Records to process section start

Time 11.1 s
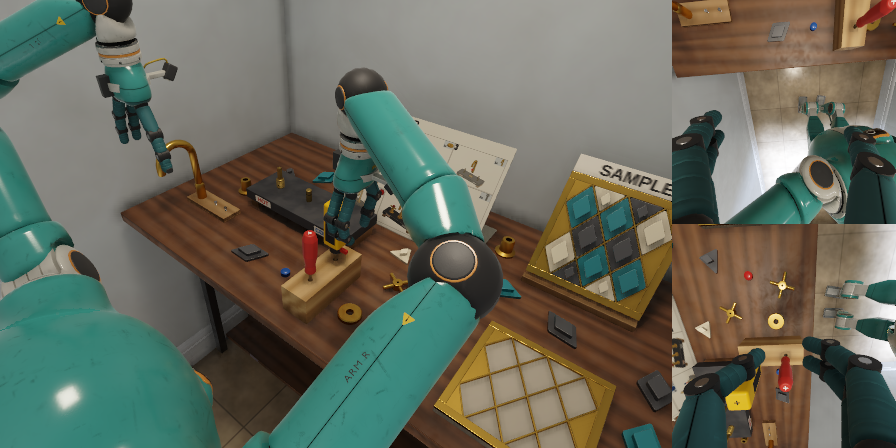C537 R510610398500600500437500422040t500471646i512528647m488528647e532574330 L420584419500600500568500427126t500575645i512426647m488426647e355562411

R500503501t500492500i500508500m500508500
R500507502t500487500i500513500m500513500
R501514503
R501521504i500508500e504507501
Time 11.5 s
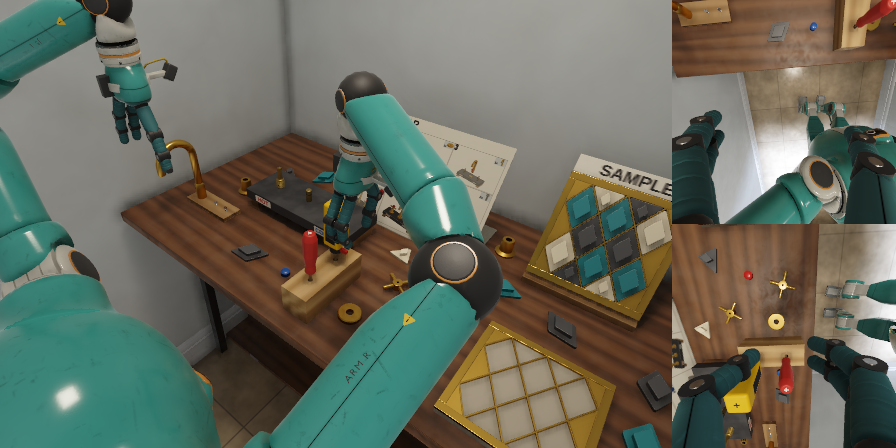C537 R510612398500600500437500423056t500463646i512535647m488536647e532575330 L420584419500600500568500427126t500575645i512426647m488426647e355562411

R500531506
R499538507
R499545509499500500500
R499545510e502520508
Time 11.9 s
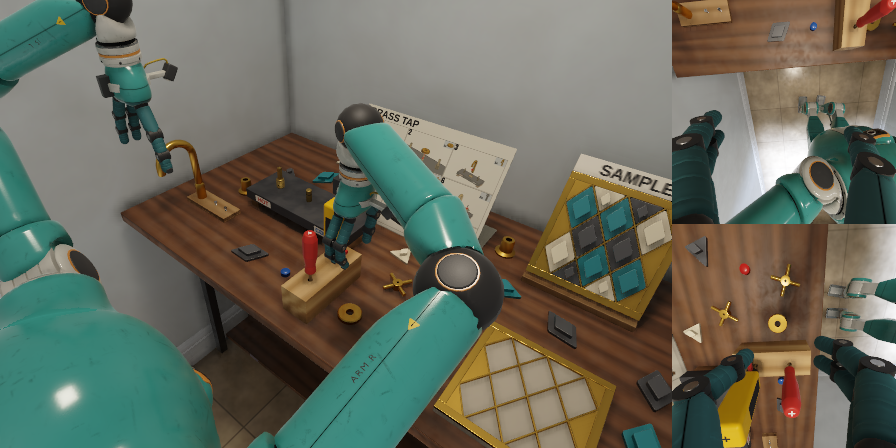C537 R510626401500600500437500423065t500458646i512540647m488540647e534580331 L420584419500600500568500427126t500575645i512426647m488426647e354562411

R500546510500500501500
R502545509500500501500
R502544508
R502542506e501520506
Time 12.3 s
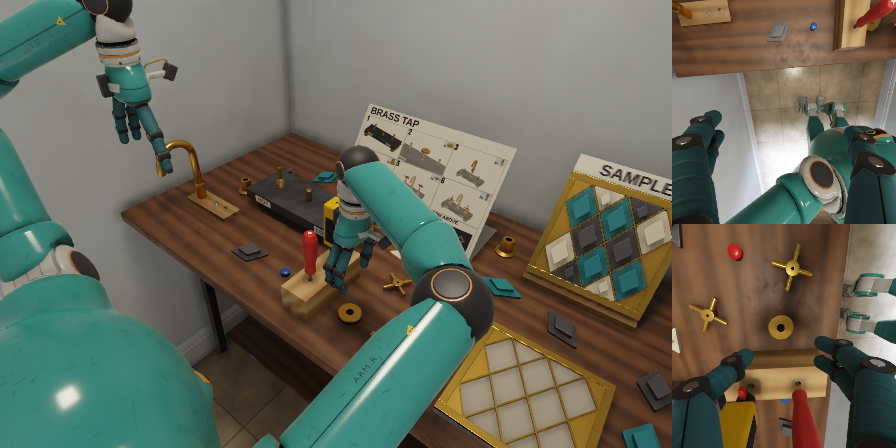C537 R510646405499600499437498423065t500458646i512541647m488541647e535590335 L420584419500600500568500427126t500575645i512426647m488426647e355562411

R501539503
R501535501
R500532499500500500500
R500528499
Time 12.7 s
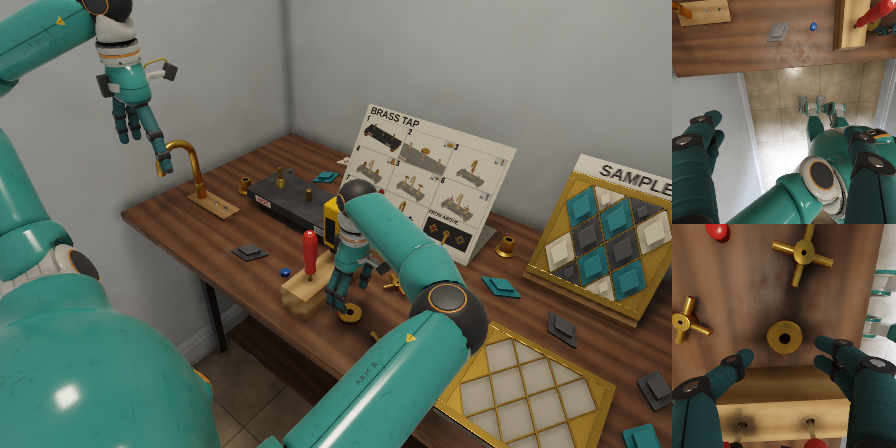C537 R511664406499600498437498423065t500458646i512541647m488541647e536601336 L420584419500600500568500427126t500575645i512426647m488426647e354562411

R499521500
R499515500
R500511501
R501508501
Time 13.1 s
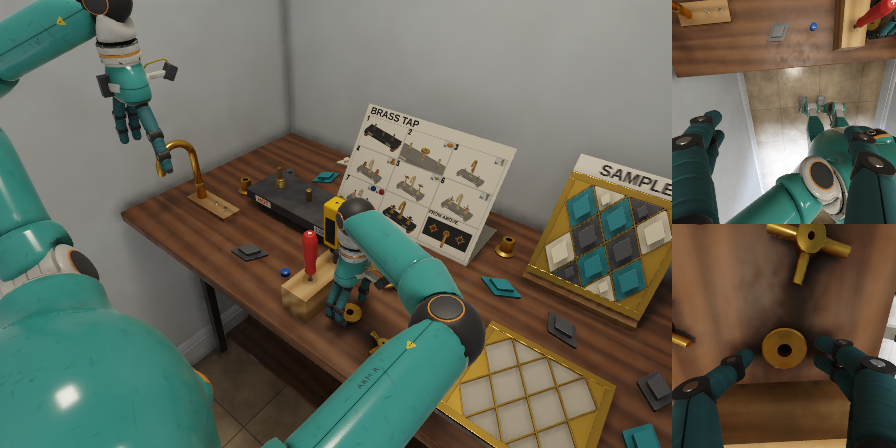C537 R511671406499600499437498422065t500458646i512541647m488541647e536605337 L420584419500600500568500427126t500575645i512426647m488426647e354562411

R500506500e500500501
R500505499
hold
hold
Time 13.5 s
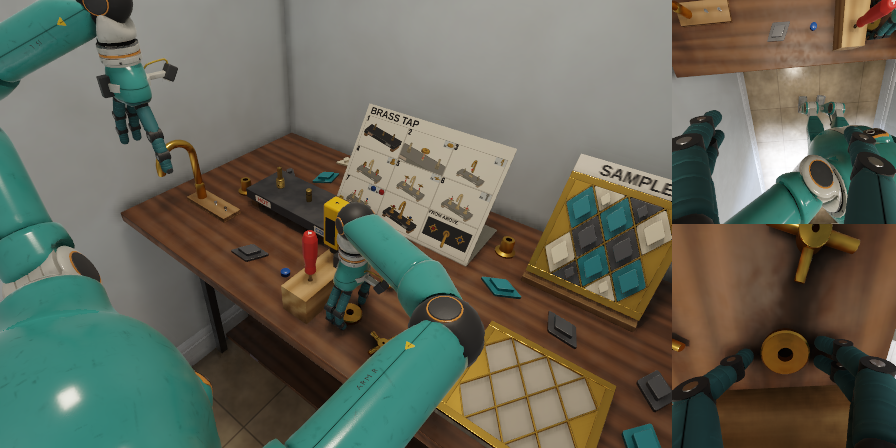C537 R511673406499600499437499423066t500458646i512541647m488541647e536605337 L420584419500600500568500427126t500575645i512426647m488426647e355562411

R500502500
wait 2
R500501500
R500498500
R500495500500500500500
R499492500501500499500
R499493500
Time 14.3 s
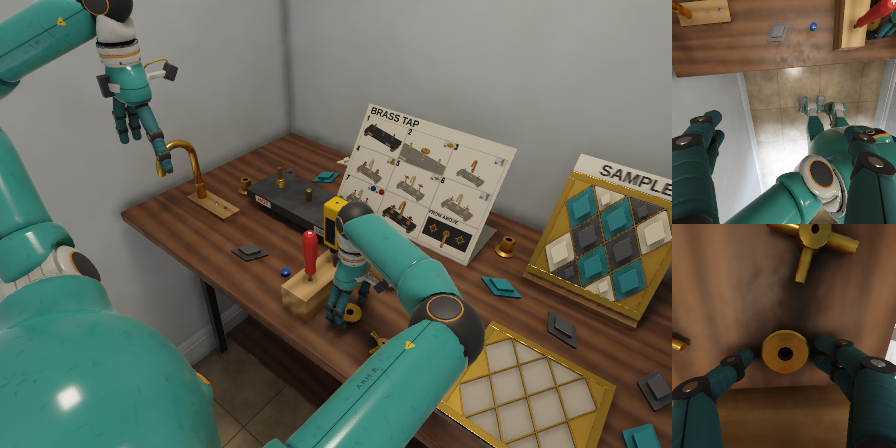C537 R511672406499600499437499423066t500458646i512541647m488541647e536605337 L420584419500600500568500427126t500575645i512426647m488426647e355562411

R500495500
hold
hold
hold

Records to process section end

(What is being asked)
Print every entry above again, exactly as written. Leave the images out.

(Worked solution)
Time 11.1 s
C537 R510610398500600500437500422040t500471646i512528647m488528647e532574330 L420584419500600500568500427126t500575645i512426647m488426647e355562411

R500503501t500492500i500508500m500508500
R500507502t500487500i500513500m500513500
R501514503
R501521504i500508500e504507501
Time 11.5 s
C537 R510612398500600500437500423056t500463646i512535647m488536647e532575330 L420584419500600500568500427126t500575645i512426647m488426647e355562411

R500531506
R499538507
R499545509499500500500
R499545510e502520508
Time 11.9 s
C537 R510626401500600500437500423065t500458646i512540647m488540647e534580331 L420584419500600500568500427126t500575645i512426647m488426647e354562411

R500546510500500501500
R502545509500500501500
R502544508
R502542506e501520506
Time 12.3 s
C537 R510646405499600499437498423065t500458646i512541647m488541647e535590335 L420584419500600500568500427126t500575645i512426647m488426647e355562411

R501539503
R501535501
R500532499500500500500
R500528499
Time 12.7 s
C537 R511664406499600498437498423065t500458646i512541647m488541647e536601336 L420584419500600500568500427126t500575645i512426647m488426647e354562411

R499521500
R499515500
R500511501
R501508501
Time 13.1 s
C537 R511671406499600499437498422065t500458646i512541647m488541647e536605337 L420584419500600500568500427126t500575645i512426647m488426647e354562411

R500506500e500500501
R500505499
hold
hold
Time 13.5 s
C537 R511673406499600499437499423066t500458646i512541647m488541647e536605337 L420584419500600500568500427126t500575645i512426647m488426647e355562411

R500502500
wait 2
R500501500
R500498500
R500495500500500500500
R499492500501500499500
R499493500
Time 14.3 s
C537 R511672406499600499437499423066t500458646i512541647m488541647e536605337 L420584419500600500568500427126t500575645i512426647m488426647e355562411

R500495500
hold
hold
hold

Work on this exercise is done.